Since it was introduced in the Lok Sabha on 3 August, it took less than two hours for the Bill to be cleared in both houses without much opposition, and 10 days to be notified. The Bill became an Act without any amendments, except for a correction in a section referenced by Information Technology minister Ashwini Vaishnaw himself. Unlike the previous iterations, the DPDPB appears to have been framed in an urgency and does not adhere to its own foundational principles in the explanatory note: “openness, safety and trust, and accountability.”
Background
Enacted in 2018, the General Data Protection Regulation (GDPR) stands as a seminal data privacy regulation pioneered by the European Union (EU), designed to fortify the security and privacy of personal data for EU citizens. This framework meticulously outlines protocols for the acquisition, handling, and retention of personal information by organizations, affording individuals augmented authority over their own data. Concomitantly, the Indian Digital Data Protection Bill of 2023 derives inspiration from the GDPR’s foundational tenets, albeit with adaptations tailored to India’s unique digital landscape.

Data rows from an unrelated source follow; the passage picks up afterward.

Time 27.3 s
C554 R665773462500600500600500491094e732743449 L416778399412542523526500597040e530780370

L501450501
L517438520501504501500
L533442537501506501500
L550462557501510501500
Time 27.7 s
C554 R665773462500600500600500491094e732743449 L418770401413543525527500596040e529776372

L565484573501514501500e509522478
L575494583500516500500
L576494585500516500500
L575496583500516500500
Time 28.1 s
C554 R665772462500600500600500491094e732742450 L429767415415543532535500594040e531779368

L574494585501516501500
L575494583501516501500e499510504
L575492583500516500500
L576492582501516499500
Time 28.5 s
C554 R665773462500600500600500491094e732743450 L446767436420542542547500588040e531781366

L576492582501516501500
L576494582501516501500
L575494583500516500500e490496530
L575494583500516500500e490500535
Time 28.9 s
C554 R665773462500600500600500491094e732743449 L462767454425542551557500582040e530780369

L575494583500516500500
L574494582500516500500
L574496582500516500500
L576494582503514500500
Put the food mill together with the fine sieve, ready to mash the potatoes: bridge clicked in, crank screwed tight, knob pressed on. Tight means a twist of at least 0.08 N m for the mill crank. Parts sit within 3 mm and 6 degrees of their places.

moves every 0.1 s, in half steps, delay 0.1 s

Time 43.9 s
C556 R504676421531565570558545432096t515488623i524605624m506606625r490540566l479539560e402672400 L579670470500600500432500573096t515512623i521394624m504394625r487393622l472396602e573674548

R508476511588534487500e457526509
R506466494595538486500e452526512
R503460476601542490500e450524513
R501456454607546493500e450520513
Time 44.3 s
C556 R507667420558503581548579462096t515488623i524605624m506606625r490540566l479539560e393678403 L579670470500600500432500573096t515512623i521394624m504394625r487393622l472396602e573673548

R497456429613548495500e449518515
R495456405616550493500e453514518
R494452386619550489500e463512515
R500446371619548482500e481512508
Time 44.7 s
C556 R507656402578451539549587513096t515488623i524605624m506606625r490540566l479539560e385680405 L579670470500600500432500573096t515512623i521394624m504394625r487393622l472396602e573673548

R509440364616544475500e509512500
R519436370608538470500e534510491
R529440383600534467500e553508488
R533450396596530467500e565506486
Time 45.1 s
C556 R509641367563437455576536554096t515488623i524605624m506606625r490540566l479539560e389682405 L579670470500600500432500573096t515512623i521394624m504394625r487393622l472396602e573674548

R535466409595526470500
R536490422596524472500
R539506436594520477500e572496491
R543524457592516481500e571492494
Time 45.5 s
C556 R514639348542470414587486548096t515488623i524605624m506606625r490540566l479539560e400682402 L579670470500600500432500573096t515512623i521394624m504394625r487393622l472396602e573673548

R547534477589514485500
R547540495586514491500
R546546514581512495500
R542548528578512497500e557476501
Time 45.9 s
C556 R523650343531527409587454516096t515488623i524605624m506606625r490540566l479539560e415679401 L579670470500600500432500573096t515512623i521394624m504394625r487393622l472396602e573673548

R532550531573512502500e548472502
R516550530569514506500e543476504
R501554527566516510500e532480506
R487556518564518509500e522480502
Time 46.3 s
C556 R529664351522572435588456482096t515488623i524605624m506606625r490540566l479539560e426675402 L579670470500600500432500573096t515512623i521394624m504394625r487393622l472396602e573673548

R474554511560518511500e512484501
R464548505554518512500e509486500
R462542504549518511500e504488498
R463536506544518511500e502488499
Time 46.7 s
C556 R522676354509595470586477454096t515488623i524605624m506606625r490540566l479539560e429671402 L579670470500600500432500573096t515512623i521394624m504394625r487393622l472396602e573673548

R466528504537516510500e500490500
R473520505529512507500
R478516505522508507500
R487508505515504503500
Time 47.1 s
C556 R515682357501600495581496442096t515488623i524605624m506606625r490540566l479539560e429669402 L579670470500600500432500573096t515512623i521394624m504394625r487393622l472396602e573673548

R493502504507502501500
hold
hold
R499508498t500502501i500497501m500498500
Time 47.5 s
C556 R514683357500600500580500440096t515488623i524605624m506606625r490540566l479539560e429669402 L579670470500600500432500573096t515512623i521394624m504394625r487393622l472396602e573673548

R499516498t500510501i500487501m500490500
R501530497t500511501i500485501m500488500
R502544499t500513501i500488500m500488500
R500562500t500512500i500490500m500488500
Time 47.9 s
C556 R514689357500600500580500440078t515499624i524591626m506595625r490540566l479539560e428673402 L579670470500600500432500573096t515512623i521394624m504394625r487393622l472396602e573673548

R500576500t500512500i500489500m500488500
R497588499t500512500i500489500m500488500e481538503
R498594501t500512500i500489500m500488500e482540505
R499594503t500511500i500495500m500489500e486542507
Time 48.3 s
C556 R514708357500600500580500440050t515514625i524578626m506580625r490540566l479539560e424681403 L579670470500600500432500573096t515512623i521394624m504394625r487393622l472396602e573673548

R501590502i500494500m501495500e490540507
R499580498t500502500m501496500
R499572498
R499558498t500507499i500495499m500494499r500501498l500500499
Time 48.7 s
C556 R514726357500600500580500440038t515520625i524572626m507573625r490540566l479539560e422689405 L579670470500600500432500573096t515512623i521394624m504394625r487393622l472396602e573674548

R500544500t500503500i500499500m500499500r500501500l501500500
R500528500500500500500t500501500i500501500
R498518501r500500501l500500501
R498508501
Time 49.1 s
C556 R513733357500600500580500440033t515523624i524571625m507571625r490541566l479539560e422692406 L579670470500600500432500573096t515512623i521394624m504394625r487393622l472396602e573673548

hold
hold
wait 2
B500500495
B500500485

India lacked an independent legislation dedicated to data protection. The usage of personal data was governed under the Information Technology (IT) Act of 2000. In 2017, the national government established a panel of experts on Data Protection, chaired by Justice B. N. Srikrishna, with the mandate to assess data protection concerns in the nation. The panel finalised its findings in July 2018. Guided by these recommendations, the Personal Data Protection Bill of 2019 was presented before the Lok Sabha in December 2019.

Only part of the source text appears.